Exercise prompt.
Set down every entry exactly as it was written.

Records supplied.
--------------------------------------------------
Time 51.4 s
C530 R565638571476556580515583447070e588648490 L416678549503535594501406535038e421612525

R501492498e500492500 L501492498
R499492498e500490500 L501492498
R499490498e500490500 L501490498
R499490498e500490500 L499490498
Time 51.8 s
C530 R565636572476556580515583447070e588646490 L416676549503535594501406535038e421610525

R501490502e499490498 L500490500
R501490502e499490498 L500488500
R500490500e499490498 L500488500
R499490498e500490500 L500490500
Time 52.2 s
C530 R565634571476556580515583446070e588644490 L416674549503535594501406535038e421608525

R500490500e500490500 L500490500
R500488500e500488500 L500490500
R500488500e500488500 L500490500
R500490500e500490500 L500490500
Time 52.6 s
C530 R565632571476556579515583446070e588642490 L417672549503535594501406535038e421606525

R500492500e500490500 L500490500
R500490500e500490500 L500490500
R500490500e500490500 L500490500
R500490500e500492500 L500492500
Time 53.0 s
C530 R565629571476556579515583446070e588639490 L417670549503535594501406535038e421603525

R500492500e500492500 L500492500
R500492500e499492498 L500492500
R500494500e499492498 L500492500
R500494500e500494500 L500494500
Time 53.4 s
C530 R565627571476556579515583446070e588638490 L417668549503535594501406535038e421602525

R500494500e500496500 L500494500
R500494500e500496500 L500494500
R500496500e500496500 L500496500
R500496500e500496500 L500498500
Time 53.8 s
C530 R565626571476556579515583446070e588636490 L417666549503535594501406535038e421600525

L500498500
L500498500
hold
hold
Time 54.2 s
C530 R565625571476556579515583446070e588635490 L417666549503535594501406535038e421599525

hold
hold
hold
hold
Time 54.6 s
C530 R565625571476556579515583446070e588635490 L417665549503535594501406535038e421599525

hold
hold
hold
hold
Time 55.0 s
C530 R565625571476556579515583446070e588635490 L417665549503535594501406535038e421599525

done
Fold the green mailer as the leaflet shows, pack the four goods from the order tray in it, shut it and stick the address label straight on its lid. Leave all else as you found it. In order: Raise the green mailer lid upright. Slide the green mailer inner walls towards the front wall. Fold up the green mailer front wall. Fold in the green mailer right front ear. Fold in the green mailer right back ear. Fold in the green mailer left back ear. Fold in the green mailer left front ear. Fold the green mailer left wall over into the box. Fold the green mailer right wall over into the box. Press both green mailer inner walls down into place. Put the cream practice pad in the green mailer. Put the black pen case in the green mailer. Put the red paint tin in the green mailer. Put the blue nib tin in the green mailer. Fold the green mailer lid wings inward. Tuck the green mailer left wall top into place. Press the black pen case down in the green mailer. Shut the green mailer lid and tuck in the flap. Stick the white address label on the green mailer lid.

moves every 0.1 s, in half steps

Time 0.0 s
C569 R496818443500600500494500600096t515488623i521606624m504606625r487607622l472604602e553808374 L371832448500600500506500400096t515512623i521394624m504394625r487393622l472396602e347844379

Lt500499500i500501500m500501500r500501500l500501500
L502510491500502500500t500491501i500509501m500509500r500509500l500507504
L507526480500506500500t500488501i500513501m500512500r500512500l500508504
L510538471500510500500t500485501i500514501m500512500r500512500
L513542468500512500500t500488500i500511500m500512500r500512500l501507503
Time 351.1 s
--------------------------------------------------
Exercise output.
Time 51.4 s
C530 R565638571476556580515583447070e588648490 L416678549503535594501406535038e421612525

R501492498e500492500 L501492498
R499492498e500490500 L501492498
R499490498e500490500 L501490498
R499490498e500490500 L499490498
Time 51.8 s
C530 R565636572476556580515583447070e588646490 L416676549503535594501406535038e421610525

R501490502e499490498 L500490500
R501490502e499490498 L500488500
R500490500e499490498 L500488500
R499490498e500490500 L500490500
Time 52.2 s
C530 R565634571476556580515583446070e588644490 L416674549503535594501406535038e421608525

R500490500e500490500 L500490500
R500488500e500488500 L500490500
R500488500e500488500 L500490500
R500490500e500490500 L500490500
Time 52.6 s
C530 R565632571476556579515583446070e588642490 L417672549503535594501406535038e421606525

R500492500e500490500 L500490500
R500490500e500490500 L500490500
R500490500e500490500 L500490500
R500490500e500492500 L500492500
Time 53.0 s
C530 R565629571476556579515583446070e588639490 L417670549503535594501406535038e421603525

R500492500e500492500 L500492500
R500492500e499492498 L500492500
R500494500e499492498 L500492500
R500494500e500494500 L500494500
Time 53.4 s
C530 R565627571476556579515583446070e588638490 L417668549503535594501406535038e421602525

R500494500e500496500 L500494500
R500494500e500496500 L500494500
R500496500e500496500 L500496500
R500496500e500496500 L500498500
Time 53.8 s
C530 R565626571476556579515583446070e588636490 L417666549503535594501406535038e421600525

L500498500
L500498500
hold
hold
Time 54.2 s
C530 R565625571476556579515583446070e588635490 L417666549503535594501406535038e421599525

hold
hold
hold
hold
Time 54.6 s
C530 R565625571476556579515583446070e588635490 L417665549503535594501406535038e421599525

hold
hold
hold
hold
Time 55.0 s
C530 R565625571476556579515583446070e588635490 L417665549503535594501406535038e421599525

done
Fold the green mailer as the leaflet shows, pack the four goods from the order tray in it, shut it and stick the address label straight on its lid. Leave all else as you found it. In order: Raise the green mailer lid upright. Slide the green mailer inner walls towards the front wall. Fold up the green mailer front wall. Fold in the green mailer right front ear. Fold in the green mailer right back ear. Fold in the green mailer left back ear. Fold in the green mailer left front ear. Fold the green mailer left wall over into the box. Fold the green mailer right wall over into the box. Press both green mailer inner walls down into place. Put the cream practice pad in the green mailer. Put the black pen case in the green mailer. Put the red paint tin in the green mailer. Put the blue nib tin in the green mailer. Fold the green mailer lid wings inward. Tuck the green mailer left wall top into place. Press the black pen case down in the green mailer. Shut the green mailer lid and tuck in the flap. Stick the white address label on the green mailer lid.

moves every 0.1 s, in half steps

Time 0.0 s
C569 R496818443500600500494500600096t515488623i521606624m504606625r487607622l472604602e553808374 L371832448500600500506500400096t515512623i521394624m504394625r487393622l472396602e347844379

Lt500499500i500501500m500501500r500501500l500501500
L502510491500502500500t500491501i500509501m500509500r500509500l500507504
L507526480500506500500t500488501i500513501m500512500r500512500l500508504
L510538471500510500500t500485501i500514501m500512500r500512500
L513542468500512500500t500488500i500511500m500512500r500512500l501507503
Time 351.1 s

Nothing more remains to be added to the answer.